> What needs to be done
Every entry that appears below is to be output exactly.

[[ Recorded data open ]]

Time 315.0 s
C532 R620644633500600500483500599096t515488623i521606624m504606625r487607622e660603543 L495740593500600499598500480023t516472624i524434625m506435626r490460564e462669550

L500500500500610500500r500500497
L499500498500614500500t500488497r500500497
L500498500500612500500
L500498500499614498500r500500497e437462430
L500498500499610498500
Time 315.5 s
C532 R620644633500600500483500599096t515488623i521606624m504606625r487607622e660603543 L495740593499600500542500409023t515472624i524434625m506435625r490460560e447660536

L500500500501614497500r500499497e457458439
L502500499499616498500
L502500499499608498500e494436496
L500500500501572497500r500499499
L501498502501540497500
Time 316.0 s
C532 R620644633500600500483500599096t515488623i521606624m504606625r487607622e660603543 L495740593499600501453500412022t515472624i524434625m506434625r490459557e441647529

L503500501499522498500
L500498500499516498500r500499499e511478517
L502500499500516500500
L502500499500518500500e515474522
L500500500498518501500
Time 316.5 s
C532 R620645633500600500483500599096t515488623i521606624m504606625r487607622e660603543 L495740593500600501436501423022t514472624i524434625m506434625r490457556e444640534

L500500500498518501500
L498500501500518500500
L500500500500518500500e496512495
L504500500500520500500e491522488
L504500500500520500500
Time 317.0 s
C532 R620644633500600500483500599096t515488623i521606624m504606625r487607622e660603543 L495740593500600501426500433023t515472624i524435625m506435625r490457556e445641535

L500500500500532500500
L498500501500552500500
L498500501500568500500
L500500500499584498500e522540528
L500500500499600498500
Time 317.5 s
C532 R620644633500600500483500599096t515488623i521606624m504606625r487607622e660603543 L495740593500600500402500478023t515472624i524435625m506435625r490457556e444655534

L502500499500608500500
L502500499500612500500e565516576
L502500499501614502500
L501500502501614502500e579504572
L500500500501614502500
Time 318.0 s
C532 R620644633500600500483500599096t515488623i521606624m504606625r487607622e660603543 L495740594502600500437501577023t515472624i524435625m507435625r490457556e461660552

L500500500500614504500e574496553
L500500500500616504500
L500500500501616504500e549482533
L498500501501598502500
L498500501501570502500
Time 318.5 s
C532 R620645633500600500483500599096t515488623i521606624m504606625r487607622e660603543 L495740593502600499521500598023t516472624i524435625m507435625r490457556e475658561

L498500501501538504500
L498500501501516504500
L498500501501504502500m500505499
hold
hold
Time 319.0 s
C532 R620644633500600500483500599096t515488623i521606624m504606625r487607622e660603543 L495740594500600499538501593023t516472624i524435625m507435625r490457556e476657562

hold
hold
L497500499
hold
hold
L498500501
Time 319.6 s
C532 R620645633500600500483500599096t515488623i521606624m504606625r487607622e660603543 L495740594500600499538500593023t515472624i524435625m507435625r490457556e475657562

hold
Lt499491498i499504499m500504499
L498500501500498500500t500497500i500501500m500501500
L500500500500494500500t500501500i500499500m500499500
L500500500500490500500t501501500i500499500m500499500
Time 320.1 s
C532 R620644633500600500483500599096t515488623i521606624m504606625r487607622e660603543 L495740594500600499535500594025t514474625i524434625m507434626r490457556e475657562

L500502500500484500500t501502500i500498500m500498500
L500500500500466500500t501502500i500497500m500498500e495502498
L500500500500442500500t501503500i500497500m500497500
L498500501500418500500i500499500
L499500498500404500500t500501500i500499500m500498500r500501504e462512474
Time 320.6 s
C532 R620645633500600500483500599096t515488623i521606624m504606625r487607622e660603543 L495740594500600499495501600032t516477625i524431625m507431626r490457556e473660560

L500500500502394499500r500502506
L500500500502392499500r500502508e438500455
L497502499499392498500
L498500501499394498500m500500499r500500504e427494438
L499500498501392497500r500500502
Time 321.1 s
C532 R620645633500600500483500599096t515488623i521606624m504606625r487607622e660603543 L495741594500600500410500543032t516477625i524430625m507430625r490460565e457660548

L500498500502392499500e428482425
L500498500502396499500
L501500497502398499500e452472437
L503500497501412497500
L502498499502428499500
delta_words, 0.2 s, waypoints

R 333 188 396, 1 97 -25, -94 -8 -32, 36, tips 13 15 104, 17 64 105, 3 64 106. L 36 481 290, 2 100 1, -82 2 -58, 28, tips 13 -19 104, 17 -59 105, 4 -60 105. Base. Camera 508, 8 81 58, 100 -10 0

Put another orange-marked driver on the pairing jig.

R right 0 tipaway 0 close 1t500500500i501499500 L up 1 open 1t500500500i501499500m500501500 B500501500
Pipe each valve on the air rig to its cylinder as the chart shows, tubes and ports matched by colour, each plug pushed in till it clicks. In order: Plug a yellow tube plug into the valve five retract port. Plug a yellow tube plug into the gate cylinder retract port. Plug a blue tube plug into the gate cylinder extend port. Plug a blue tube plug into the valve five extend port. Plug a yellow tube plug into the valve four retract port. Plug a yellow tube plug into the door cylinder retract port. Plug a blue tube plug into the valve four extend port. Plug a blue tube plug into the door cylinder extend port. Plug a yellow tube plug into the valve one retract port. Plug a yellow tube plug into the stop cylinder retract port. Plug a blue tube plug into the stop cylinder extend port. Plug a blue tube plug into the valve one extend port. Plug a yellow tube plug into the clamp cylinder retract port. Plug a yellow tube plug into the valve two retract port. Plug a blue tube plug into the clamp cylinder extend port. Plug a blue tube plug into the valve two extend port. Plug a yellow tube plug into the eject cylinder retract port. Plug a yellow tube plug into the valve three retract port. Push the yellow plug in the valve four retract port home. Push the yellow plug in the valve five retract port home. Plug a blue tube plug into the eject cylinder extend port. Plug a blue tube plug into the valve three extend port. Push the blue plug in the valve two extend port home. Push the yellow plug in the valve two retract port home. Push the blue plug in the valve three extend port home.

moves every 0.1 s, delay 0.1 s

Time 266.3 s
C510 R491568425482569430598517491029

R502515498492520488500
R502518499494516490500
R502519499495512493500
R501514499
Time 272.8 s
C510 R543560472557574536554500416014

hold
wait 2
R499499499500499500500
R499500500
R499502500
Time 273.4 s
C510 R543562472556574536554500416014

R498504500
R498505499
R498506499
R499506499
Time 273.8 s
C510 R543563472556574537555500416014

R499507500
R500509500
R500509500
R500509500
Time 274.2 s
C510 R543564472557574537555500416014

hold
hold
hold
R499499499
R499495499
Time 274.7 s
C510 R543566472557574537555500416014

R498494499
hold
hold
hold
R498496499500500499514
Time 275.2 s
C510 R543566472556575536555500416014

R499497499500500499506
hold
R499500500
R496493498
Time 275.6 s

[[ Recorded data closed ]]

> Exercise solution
Time 315.0 s
C532 R620644633500600500483500599096t515488623i521606624m504606625r487607622e660603543 L495740593500600499598500480023t516472624i524434625m506435626r490460564e462669550

L500500500500610500500r500500497
L499500498500614500500t500488497r500500497
L500498500500612500500
L500498500499614498500r500500497e437462430
L500498500499610498500
Time 315.5 s
C532 R620644633500600500483500599096t515488623i521606624m504606625r487607622e660603543 L495740593499600500542500409023t515472624i524434625m506435625r490460560e447660536

L500500500501614497500r500499497e457458439
L502500499499616498500
L502500499499608498500e494436496
L500500500501572497500r500499499
L501498502501540497500
Time 316.0 s
C532 R620644633500600500483500599096t515488623i521606624m504606625r487607622e660603543 L495740593499600501453500412022t515472624i524434625m506434625r490459557e441647529

L503500501499522498500
L500498500499516498500r500499499e511478517
L502500499500516500500
L502500499500518500500e515474522
L500500500498518501500
Time 316.5 s
C532 R620645633500600500483500599096t515488623i521606624m504606625r487607622e660603543 L495740593500600501436501423022t514472624i524434625m506434625r490457556e444640534

L500500500498518501500
L498500501500518500500
L500500500500518500500e496512495
L504500500500520500500e491522488
L504500500500520500500
Time 317.0 s
C532 R620644633500600500483500599096t515488623i521606624m504606625r487607622e660603543 L495740593500600501426500433023t515472624i524435625m506435625r490457556e445641535

L500500500500532500500
L498500501500552500500
L498500501500568500500
L500500500499584498500e522540528
L500500500499600498500
Time 317.5 s
C532 R620644633500600500483500599096t515488623i521606624m504606625r487607622e660603543 L495740593500600500402500478023t515472624i524435625m506435625r490457556e444655534

L502500499500608500500
L502500499500612500500e565516576
L502500499501614502500
L501500502501614502500e579504572
L500500500501614502500
Time 318.0 s
C532 R620644633500600500483500599096t515488623i521606624m504606625r487607622e660603543 L495740594502600500437501577023t515472624i524435625m507435625r490457556e461660552

L500500500500614504500e574496553
L500500500500616504500
L500500500501616504500e549482533
L498500501501598502500
L498500501501570502500
Time 318.5 s
C532 R620645633500600500483500599096t515488623i521606624m504606625r487607622e660603543 L495740593502600499521500598023t516472624i524435625m507435625r490457556e475658561

L498500501501538504500
L498500501501516504500
L498500501501504502500m500505499
hold
hold
Time 319.0 s
C532 R620644633500600500483500599096t515488623i521606624m504606625r487607622e660603543 L495740594500600499538501593023t516472624i524435625m507435625r490457556e476657562

hold
hold
L497500499
hold
hold
L498500501
Time 319.6 s
C532 R620645633500600500483500599096t515488623i521606624m504606625r487607622e660603543 L495740594500600499538500593023t515472624i524435625m507435625r490457556e475657562

hold
Lt499491498i499504499m500504499
L498500501500498500500t500497500i500501500m500501500
L500500500500494500500t500501500i500499500m500499500
L500500500500490500500t501501500i500499500m500499500
Time 320.1 s
C532 R620644633500600500483500599096t515488623i521606624m504606625r487607622e660603543 L495740594500600499535500594025t514474625i524434625m507434626r490457556e475657562

L500502500500484500500t501502500i500498500m500498500
L500500500500466500500t501502500i500497500m500498500e495502498
L500500500500442500500t501503500i500497500m500497500
L498500501500418500500i500499500
L499500498500404500500t500501500i500499500m500498500r500501504e462512474
Time 320.6 s
C532 R620645633500600500483500599096t515488623i521606624m504606625r487607622e660603543 L495740594500600499495501600032t516477625i524431625m507431626r490457556e473660560

L500500500502394499500r500502506
L500500500502392499500r500502508e438500455
L497502499499392498500
L498500501499394498500m500500499r500500504e427494438
L499500498501392497500r500500502
Time 321.1 s
C532 R620645633500600500483500599096t515488623i521606624m504606625r487607622e660603543 L495741594500600500410500543032t516477625i524430625m507430625r490460565e457660548

L500498500502392499500e428482425
L500498500502396499500
L501500497502398499500e452472437
L503500497501412497500
L502498499502428499500
delta_words, 0.2 s, waypoints

R 333 188 396, 1 97 -25, -94 -8 -32, 36, tips 13 15 104, 17 64 105, 3 64 106. L 36 481 290, 2 100 1, -82 2 -58, 28, tips 13 -19 104, 17 -59 105, 4 -60 105. Base. Camera 508, 8 81 58, 100 -10 0

Put another orange-marked driver on the pairing jig.

R right 0 tipaway 0 close 1t500500500i501499500 L up 1 open 1t500500500i501499500m500501500 B500501500
Pipe each valve on the air rig to its cylinder as the chart shows, tubes and ports matched by colour, each plug pushed in till it clicks. In order: Plug a yellow tube plug into the valve five retract port. Plug a yellow tube plug into the gate cylinder retract port. Plug a blue tube plug into the gate cylinder extend port. Plug a blue tube plug into the valve five extend port. Plug a yellow tube plug into the valve four retract port. Plug a yellow tube plug into the door cylinder retract port. Plug a blue tube plug into the valve four extend port. Plug a blue tube plug into the door cylinder extend port. Plug a yellow tube plug into the valve one retract port. Plug a yellow tube plug into the stop cylinder retract port. Plug a blue tube plug into the stop cylinder extend port. Plug a blue tube plug into the valve one extend port. Plug a yellow tube plug into the clamp cylinder retract port. Plug a yellow tube plug into the valve two retract port. Plug a blue tube plug into the clamp cylinder extend port. Plug a blue tube plug into the valve two extend port. Plug a yellow tube plug into the eject cylinder retract port. Plug a yellow tube plug into the valve three retract port. Push the yellow plug in the valve four retract port home. Push the yellow plug in the valve five retract port home. Plug a blue tube plug into the eject cylinder extend port. Plug a blue tube plug into the valve three extend port. Push the blue plug in the valve two extend port home. Push the yellow plug in the valve two retract port home. Push the blue plug in the valve three extend port home.

moves every 0.1 s, delay 0.1 s

Time 266.3 s
C510 R491568425482569430598517491029

R502515498492520488500
R502518499494516490500
R502519499495512493500
R501514499
Time 272.8 s
C510 R543560472557574536554500416014

hold
wait 2
R499499499500499500500
R499500500
R499502500
Time 273.4 s
C510 R543562472556574536554500416014

R498504500
R498505499
R498506499
R499506499
Time 273.8 s
C510 R543563472556574537555500416014

R499507500
R500509500
R500509500
R500509500
Time 274.2 s
C510 R543564472557574537555500416014

hold
hold
hold
R499499499
R499495499
Time 274.7 s
C510 R543566472557574537555500416014

R498494499
hold
hold
hold
R498496499500500499514
Time 275.2 s
C510 R543566472556575536555500416014

R499497499500500499506
hold
R499500500
R496493498
Time 275.6 s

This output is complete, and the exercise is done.